# Thread: Any other solution to this inequality ?

1. ## Any other solution to this inequality ?

Hi everyone !
I found that inequality that i proved , but i wanted another solution .
Show that for all a,b and c positive real numbers , the following inequality holds:
$\sum_{cyc}\frac{a}{(b+c)^2}\geq \frac{9}{4(a+b+c)}$
And please , don't tell me it is pre-calculus !

Anybody with another solution ?
(if you need mine , say it )

Moderator edit: Moved from Pre-algebra and Algebra. Closed until OP reads and follows the subforum rules for posting here.
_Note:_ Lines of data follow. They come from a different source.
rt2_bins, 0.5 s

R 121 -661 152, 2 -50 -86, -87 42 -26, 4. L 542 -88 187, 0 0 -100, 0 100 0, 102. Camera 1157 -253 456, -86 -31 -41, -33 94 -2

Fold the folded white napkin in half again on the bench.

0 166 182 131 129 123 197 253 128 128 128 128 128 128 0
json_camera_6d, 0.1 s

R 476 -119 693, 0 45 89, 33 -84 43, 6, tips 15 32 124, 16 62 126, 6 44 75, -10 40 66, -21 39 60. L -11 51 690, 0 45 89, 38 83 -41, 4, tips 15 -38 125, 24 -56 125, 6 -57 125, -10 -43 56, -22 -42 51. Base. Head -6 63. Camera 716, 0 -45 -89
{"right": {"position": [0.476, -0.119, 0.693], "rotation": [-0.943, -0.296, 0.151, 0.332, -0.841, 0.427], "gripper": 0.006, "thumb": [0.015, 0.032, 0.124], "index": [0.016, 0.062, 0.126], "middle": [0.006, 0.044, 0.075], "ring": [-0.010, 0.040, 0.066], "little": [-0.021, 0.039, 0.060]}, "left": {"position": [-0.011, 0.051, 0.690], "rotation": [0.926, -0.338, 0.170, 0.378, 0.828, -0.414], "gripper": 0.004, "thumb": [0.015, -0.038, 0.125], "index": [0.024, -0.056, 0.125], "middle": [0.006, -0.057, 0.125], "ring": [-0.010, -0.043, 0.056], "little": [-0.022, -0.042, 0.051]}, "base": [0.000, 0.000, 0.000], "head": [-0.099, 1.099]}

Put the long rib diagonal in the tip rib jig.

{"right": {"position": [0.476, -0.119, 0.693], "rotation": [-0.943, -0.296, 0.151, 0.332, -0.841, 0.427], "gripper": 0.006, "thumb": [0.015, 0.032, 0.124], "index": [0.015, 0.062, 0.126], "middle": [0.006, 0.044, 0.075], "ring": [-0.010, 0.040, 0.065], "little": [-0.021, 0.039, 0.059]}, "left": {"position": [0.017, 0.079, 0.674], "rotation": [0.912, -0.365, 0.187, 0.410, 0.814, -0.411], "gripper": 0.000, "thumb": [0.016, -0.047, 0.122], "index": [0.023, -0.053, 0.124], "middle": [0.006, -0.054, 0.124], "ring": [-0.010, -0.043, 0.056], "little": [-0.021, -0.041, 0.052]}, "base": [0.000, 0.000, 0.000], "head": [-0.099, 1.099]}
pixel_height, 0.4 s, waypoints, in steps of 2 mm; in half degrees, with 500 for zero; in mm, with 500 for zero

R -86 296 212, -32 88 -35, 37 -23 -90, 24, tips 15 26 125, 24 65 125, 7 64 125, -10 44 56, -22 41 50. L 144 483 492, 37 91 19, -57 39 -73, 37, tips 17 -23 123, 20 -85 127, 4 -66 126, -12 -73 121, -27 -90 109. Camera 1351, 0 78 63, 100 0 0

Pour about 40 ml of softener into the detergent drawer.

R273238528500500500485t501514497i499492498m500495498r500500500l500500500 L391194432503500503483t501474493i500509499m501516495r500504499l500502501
2. Maybe it's a matter of notation in different regions, bet personally I am not exactly sure of summation
$\displaystyle $\sum\limits_{cyc} {}$$

3. Originally Posted by Pranas
Maybe it's a matter of notation in different regions, bet personally I am not exactly sure of summation
$\displaystyle $\sum\limits_{cyc} {}$$
cyc=cyclic

4. Can i give a hint ?

5. I still don't understand what $\displaystyle\sum_{cyc}\frac{a}{(b+c)^2}$ is. Is it $\displaystyle\frac{a}{(b+c)^2}+\frac{b}{(a+c)^2}+\ frac{c}{(a+b)^2}$?

6. Yes it is !

7. Well , you must use both Cauchy-Schwartz and Nesbitt inequalities .